Missionary Spotlight: Brandon vonDorpowski

Missionary Spotlight: Brandon vonDorpowski

Brandon vonDorpowski

Class Standing: Senior

Major: Explore Andrews



Give us some background on what you did and why you went to serve over in the Philippines.

I was serving as a math teacher for third through sixth grades at the mission school we have there. I was working with the native Filipino people group called the Palawans. Many people would call their lifestyle primitive; they are very un-Westernized but it is slowly coming in. I went because at the time I was an education major and I thought, “What could be a better way to practice my skills?” Later, I realized that wasn’t a good reason for going; it should be about sharing Jesus and bringing them the gospel.


Did you make any friendships with kids or adults that impacted you and how so?

Yeah, each one of my kids. Where I was, the missionaries have lived in the mountains for 25 years, so most people in my area know about Jesus. After a while, though, a lot of it became a question of “Do I know how to take this gospel and implement it into my life?” I learned that I wasn't necessarily bringing them the gospel for the first time, but rather I was helping them figure out how to implement it. The culture there is incredibly slow paced as opposed to America. For example, when you go to someone's house you sit on the porch, which is a made of a few slabs of bamboo, then you sit there and have moments of complete silence for what feels like hours; it was one of the most awkward experiences in my life. Nevertheless, I really started to learn how to be in a conversation with someone and enjoy someone's presence without constantly talking to them.


Was there a specific situation where you saw God more clear than any other time?

Man, so many, but one time they were having this thing called the Siguran. Over there you ask anyone if they worship God and they say, “Of course I worship him,” but when it came to the difference of God and Jesus, not many know who the latter is. They believe in the god of rice, so they have “get-togethers” every five months where they have a bottle of rice water that they let ferment and later take to the local witch doctor.
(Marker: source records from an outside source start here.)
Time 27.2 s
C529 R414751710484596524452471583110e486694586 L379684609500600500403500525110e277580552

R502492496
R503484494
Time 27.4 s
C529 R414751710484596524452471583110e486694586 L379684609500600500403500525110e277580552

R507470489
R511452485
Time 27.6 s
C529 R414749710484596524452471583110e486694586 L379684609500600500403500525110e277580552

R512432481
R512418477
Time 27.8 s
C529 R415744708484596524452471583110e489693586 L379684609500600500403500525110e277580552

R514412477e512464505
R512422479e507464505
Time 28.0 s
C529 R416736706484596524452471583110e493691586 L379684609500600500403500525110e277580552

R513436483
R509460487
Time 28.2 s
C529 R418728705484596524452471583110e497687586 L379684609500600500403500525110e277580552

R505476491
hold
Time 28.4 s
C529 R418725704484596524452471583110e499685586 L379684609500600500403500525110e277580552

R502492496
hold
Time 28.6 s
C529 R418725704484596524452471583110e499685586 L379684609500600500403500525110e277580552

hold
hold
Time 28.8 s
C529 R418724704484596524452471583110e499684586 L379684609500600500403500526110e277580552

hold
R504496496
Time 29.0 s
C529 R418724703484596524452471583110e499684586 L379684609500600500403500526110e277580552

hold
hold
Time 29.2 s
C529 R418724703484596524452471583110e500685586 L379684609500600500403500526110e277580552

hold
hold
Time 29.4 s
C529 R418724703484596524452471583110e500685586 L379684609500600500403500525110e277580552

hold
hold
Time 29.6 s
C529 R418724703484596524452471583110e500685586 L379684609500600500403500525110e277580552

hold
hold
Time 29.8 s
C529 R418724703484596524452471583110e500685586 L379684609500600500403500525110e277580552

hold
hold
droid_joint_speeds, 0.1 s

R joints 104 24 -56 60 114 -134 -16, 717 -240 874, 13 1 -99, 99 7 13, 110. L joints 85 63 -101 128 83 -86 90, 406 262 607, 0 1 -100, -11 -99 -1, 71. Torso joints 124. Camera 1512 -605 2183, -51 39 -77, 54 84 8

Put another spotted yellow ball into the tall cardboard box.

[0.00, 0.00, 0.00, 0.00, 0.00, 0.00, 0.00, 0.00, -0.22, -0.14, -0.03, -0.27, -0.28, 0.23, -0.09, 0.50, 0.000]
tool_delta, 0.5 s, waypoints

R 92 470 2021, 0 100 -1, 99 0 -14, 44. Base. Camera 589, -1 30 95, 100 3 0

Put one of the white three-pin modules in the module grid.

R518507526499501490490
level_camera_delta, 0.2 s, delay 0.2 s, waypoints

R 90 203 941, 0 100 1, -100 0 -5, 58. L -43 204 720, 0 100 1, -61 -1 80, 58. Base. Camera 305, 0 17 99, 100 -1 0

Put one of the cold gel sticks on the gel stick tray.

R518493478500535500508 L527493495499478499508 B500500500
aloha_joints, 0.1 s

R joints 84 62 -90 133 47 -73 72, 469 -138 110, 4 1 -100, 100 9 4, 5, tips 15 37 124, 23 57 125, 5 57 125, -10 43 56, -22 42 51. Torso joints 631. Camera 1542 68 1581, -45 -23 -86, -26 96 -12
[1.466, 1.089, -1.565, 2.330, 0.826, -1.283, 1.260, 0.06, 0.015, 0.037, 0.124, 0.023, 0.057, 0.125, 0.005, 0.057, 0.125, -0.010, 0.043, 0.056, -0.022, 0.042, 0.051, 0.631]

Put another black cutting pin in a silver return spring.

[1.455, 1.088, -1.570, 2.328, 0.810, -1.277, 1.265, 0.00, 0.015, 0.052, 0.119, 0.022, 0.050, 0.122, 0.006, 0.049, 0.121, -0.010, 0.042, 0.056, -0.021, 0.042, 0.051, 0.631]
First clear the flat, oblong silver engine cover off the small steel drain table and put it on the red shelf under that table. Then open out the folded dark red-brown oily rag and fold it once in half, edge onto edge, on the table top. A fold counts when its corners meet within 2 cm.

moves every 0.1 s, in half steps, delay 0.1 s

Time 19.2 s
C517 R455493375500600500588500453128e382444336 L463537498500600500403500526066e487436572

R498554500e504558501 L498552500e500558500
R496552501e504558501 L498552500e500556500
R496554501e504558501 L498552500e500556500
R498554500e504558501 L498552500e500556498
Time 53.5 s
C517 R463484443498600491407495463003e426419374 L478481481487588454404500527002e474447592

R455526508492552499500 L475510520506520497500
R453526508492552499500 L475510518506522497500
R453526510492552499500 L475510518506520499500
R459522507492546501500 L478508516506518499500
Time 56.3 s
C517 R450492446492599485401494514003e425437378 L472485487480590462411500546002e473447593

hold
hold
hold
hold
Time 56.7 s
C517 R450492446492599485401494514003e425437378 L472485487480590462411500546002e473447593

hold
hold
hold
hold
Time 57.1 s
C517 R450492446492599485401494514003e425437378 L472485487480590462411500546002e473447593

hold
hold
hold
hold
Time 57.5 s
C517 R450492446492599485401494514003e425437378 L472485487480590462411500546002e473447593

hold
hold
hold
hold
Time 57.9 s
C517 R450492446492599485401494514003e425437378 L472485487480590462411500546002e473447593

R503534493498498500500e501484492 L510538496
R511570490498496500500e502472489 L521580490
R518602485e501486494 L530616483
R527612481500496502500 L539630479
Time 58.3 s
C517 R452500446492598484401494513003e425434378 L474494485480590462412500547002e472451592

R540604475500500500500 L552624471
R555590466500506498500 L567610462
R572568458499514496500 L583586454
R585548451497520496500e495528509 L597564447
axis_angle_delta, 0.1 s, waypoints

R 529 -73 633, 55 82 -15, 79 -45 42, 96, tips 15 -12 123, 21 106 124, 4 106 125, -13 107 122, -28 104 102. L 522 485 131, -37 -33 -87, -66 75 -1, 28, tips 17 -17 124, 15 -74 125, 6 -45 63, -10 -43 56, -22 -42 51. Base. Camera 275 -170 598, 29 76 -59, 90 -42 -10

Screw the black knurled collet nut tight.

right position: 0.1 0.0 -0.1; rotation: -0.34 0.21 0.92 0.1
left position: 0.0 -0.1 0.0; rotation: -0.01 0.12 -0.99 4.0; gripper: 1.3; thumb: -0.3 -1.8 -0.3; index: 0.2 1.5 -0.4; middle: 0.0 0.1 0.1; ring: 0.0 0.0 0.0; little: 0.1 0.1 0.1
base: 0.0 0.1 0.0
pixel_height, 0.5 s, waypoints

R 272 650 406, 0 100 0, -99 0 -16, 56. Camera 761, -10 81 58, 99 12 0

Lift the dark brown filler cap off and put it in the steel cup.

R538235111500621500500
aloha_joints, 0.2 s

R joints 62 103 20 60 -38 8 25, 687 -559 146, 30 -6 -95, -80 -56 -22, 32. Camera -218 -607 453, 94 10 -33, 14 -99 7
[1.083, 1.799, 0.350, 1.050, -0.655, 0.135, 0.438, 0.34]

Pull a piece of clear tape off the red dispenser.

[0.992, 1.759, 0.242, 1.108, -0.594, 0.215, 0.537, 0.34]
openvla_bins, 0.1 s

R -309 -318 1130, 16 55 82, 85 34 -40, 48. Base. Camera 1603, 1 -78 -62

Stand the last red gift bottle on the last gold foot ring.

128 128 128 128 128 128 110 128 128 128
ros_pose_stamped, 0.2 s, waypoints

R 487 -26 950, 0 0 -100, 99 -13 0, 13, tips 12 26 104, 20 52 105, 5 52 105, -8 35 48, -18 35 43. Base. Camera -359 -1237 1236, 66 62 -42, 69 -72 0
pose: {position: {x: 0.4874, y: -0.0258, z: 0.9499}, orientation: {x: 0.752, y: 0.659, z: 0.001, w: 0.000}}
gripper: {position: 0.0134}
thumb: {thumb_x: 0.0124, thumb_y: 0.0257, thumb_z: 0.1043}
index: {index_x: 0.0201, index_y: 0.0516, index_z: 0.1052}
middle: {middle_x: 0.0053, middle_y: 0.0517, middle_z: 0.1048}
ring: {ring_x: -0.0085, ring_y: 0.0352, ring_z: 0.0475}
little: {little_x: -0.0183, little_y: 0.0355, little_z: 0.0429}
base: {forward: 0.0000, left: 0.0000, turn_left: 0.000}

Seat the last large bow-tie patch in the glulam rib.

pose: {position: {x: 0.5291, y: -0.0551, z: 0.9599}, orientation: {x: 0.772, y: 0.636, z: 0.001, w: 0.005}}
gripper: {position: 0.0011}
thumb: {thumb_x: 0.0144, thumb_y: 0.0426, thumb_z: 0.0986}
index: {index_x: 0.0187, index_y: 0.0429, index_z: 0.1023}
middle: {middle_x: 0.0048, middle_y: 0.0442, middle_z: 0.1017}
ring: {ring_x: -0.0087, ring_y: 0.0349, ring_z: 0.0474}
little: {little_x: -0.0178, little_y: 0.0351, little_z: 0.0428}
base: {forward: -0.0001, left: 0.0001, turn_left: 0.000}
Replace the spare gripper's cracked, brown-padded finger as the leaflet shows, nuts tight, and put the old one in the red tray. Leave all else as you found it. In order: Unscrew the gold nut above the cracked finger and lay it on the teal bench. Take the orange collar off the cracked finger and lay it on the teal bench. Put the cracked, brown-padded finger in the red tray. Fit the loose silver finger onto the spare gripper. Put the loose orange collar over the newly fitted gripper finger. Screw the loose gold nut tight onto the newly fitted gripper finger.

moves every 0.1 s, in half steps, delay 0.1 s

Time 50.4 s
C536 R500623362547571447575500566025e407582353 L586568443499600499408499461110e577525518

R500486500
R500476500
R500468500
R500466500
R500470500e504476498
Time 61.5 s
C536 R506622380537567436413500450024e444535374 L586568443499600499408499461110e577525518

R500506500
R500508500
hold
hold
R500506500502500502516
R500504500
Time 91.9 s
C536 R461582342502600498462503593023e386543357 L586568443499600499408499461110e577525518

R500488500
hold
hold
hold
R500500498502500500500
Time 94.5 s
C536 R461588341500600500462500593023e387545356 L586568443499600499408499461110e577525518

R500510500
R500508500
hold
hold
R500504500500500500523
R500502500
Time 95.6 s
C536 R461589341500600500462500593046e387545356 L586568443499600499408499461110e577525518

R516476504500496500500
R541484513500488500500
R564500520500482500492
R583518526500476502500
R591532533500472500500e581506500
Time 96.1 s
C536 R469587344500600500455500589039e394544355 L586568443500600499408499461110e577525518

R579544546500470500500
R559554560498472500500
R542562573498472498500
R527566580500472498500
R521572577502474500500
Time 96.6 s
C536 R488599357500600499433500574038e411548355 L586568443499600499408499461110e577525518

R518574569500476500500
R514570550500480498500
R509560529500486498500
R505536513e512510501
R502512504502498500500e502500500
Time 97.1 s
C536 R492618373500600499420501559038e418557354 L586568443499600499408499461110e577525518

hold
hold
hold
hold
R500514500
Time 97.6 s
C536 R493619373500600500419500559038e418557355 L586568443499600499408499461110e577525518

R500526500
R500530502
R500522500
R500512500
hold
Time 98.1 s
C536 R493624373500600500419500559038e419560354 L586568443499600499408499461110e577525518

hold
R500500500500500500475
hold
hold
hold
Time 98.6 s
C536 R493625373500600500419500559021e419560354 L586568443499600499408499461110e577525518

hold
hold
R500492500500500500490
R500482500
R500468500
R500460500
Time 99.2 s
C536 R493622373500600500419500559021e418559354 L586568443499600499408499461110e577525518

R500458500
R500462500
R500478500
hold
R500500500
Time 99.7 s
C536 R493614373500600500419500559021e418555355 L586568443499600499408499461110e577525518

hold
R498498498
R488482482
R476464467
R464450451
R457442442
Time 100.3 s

They get together and have these drums, drink the rice wine and invite the spirits to come into them. They were doing that one night so all of us Student Missionaries (SMs) thought we should pray about this. It was tough because I would see some of my old students who dropped out maybe a month before heading up that land; it just breaks your heart to know they’re going up there. So we were praying and started hearing the drum beats. While here when you hear drums it’s no big deal, hearing those drums played in the area meant people were invoking spirits to enter them—that was kind of freaky. We prayed for about an hour and finally the drums stopped. By then it was like 10:30 p.m. when we were getting into a really deep prayer session.

That was probably the hardest I have ever prayed in my life. It was just like “Wow, this is like one of those mission stories you hear in Uncle Arthur’s Bedtime Stories!” When the drums stopped we thought that meant something happened, you know, but as we were leaving the high school—it was the craziest thing and I will never forget this—I was the last person to leave and the moment I stepped on the ground the drums started again. I was like, “This is ridiculous!” So we all went back into the school and we prayed a lot more. After a while it stops again so we get up to leave and this time the drums don’t start again. But later they restarted once more so we went back and forth like that for a number of hours that night. I learned that night that prayer is really powerful; it makes a difference.


Was it difficult being away from home, even as a college student?

Yea, just going to a completely different culture like that which was very different than I had ever known. It was hard but being in that sort of circumstance I feel like I was forced to grow in a way that I couldn’t have if I was still here at Andrews University.


What is one thing that you missed more than anything else while you were away?

Giving my mom hugs. And I really missed Big Franks as well; they don't have anything close to that stuff.